We go further by annotating the delay register and asking for a FIRRTL pass to be run when lowering the design.
This pass looks at a graph of all \code{past} delay registers and assertions in a module.
An edge indicates that the input to the assertion or register is connected to the output of a delay register through combinatorial logic.
We traverse the resulting tree (by design there can be no cycles) starting at each assertion
to find the longest path of \code{past} delay registers in order to determine the number of cycles the assertion needs to be delayed.
Finally we generate a cycle counter register and use its value to guard the individual assertions.
Since our \code{past} function only relies on synthesizable hardware it can also be used in software and FPGA based
simulation testing~\cite{karandikar2018firesim}.
Figure~\ref{fig:past} shows how the temporal assertion from Figure~\ref{fig:quiz15} results in a circuit with two registers created by the \code{past} function:
One to delay the condition from the \code{when} statement and the other to delay the input data before it is compared to the current output data.
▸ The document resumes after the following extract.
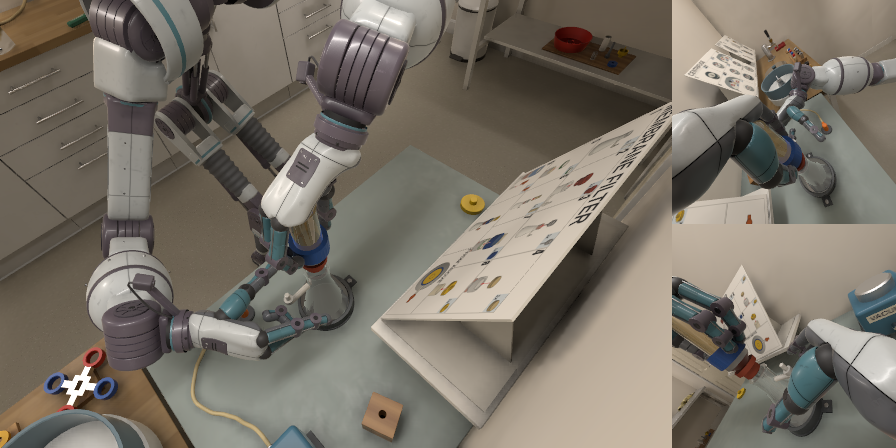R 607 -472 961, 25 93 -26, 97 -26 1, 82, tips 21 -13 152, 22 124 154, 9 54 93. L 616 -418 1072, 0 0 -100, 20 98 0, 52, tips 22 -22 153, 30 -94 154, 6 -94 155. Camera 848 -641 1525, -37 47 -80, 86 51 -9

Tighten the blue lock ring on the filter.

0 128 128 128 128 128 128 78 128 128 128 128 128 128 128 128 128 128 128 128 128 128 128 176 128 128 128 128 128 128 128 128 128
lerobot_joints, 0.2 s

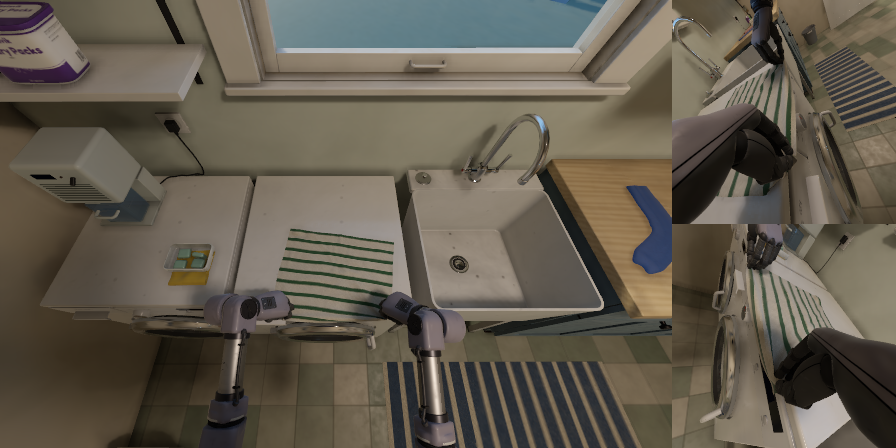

By default an assertion is only enabled when reset is inactive and the surrounding \code{when} condition is true.
Our compiler pass analyzes the connectivity graph with the result that both the enable condition as well as the predicate are delayed by a single past register.
Thus the assertion enable signal is automatically extended to include the condition that at least 1 cycle must have past since the last reset.
The new enable condition is derived from a synthesizable, saturating \code{cycle} counter which is created by the compiler pass.
\section{Evaluation}
\label{sec:eval}
In order to evaluate the different verification tools provided by ChiselVerify, we will be using three different example circuits, namely an accumulator ALU from the Leros processor~\cite{leros:arcs2019}, an arbiter circuit, and a priority queue provided by Microchip~\cite{microchip}.
These are tested using ChiselTest test benches augmented with our verification tools.
The test benches are then compared to similar tests written using SystemVerilog with UVM, and \texttt{cocotb}, using the generated Verilog descriptions as a DUT.
We have selected UVM since it is an industry standard that can be used to verify Verilog designs, and \texttt{cocotb} since it enables similar verification functionalities in a high-level environment like what we propose with ChiselVerify.
The results are then compared in terms of the verbosity of the verification code.
As a final evaluation, we look at the overhead induced by the use of ChiselVerify-specific functionalities, such as functional coverage and constrained random verification, by comparing the runtime of a bare ChiselTest test bench, to the same one enhanced with our verification tools.
\subsection{Evaluation Circuits}
We evaluate ChiselVerify on three distinct circuits, which we describe in the following paragraphs.
\subsubsection{Leros Accumulator ALU}
The first circuit we will verify with our solution is an accumulator ALU from the Leros processor.
It supports operations such as \texttt{add}, \texttt{load}, \texttt{shiftRight} and logic operations.
In order to have a complete test suite, we need to try all available operations and use all potential input value corner cases.
We will thus model our test bench to do so.